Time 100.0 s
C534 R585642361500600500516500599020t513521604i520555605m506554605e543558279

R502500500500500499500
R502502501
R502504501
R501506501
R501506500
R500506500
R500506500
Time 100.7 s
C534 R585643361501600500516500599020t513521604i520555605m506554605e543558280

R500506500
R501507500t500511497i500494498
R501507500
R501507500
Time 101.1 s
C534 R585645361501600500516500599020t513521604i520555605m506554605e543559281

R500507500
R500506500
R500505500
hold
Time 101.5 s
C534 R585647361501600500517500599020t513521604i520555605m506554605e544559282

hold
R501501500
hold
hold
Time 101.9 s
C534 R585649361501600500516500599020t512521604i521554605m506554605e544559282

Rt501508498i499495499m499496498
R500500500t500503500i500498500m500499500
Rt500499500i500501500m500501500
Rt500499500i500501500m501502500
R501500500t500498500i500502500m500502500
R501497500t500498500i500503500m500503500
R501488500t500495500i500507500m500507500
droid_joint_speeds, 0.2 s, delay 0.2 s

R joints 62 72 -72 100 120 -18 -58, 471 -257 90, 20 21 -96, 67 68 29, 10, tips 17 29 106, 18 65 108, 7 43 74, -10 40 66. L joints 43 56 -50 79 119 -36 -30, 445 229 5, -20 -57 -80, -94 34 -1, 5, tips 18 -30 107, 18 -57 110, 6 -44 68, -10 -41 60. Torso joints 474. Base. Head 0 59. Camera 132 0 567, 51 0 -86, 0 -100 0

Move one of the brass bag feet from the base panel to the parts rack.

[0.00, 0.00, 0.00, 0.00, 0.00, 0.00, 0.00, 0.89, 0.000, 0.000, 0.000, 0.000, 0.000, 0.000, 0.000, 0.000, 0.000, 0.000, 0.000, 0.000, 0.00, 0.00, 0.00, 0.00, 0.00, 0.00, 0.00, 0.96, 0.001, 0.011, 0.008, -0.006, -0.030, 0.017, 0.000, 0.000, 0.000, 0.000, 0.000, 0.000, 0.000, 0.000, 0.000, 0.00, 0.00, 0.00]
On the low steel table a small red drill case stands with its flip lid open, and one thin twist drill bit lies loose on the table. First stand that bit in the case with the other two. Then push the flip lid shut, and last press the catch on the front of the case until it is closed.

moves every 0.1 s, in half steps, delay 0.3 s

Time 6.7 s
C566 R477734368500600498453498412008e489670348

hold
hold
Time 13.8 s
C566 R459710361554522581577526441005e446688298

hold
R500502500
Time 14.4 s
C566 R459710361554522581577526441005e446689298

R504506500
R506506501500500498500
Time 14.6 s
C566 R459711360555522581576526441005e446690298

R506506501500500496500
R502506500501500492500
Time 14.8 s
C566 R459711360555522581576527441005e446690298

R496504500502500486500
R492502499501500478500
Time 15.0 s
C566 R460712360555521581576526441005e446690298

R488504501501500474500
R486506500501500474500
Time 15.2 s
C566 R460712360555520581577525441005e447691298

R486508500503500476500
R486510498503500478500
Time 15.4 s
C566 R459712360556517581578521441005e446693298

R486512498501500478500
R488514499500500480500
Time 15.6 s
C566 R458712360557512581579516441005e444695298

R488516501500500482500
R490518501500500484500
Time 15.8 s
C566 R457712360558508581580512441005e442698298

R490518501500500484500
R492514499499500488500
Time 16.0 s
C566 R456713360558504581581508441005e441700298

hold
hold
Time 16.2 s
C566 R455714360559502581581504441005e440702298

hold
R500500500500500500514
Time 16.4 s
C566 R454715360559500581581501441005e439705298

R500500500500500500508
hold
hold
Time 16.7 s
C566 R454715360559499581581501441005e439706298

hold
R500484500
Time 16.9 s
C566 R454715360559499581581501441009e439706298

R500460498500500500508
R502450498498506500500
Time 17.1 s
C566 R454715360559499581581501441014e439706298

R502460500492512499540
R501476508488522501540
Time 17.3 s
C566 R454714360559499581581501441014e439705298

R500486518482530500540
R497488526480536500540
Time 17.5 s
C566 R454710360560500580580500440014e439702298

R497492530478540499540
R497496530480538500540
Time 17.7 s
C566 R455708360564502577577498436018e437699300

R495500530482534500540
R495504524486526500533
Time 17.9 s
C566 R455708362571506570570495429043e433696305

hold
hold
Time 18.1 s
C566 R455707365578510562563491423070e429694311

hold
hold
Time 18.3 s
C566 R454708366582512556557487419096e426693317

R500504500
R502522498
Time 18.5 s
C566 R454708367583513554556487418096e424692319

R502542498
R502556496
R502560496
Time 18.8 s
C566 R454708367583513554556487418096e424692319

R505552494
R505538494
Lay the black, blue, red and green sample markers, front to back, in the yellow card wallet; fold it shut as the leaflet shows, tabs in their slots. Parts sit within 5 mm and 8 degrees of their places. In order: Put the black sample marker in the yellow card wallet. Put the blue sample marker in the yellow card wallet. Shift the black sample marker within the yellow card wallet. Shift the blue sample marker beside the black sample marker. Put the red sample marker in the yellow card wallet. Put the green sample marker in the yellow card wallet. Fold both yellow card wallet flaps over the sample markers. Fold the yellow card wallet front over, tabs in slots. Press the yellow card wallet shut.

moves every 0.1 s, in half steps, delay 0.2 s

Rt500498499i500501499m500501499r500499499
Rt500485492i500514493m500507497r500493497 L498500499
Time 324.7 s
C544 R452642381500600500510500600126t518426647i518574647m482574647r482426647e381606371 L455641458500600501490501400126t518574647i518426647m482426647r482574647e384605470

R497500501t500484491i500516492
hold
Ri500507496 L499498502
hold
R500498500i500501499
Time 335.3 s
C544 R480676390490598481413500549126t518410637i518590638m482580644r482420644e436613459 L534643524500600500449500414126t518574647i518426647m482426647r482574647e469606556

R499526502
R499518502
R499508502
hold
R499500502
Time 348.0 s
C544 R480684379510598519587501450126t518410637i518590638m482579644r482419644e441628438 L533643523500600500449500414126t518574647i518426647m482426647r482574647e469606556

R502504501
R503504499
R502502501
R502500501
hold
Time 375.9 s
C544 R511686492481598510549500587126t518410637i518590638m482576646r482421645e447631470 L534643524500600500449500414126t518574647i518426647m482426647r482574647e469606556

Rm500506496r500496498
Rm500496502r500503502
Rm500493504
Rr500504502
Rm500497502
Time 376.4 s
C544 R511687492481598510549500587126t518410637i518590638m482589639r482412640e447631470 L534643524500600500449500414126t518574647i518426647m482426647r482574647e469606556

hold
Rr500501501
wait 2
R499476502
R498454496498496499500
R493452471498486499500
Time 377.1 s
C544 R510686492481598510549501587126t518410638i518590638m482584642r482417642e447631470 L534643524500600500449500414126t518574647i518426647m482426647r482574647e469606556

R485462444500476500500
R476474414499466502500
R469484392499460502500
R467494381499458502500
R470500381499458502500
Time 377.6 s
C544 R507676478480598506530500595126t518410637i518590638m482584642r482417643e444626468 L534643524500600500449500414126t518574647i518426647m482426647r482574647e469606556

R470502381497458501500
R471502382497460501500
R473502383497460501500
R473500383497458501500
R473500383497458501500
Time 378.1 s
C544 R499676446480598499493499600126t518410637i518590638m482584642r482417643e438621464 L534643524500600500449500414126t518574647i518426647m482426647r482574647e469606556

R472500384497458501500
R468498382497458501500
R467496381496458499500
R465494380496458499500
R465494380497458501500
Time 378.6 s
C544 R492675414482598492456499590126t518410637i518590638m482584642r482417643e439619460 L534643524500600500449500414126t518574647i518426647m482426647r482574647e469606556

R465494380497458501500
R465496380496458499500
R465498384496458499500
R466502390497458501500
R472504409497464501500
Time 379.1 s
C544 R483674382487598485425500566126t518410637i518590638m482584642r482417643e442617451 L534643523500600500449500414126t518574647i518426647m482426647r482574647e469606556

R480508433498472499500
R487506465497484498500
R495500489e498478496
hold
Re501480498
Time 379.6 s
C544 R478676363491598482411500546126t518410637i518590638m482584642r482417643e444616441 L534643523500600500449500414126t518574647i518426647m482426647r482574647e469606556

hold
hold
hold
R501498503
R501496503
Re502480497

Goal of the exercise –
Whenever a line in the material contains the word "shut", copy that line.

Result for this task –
On the low steel table a small red drill case stands with its flip lid open, and one thin twist drill bit lies loose on the table. First stand that bit in the case with the other two. Then push the flip lid shut, and last press the catch on the front of the case until it is closed.
Lay the black, blue, red and green sample markers, front to back, in the yellow card wallet; fold it shut as the leaflet shows, tabs in their slots. Parts sit within 5 mm and 8 degrees of their places. In order: Put the black sample marker in the yellow card wallet. Put the blue sample marker in the yellow card wallet. Shift the black sample marker within the yellow card wallet. Shift the blue sample marker beside the black sample marker. Put the red sample marker in the yellow card wallet. Put the green sample marker in the yellow card wallet. Fold both yellow card wallet flaps over the sample markers. Fold the yellow card wallet front over, tabs in slots. Press the yellow card wallet shut.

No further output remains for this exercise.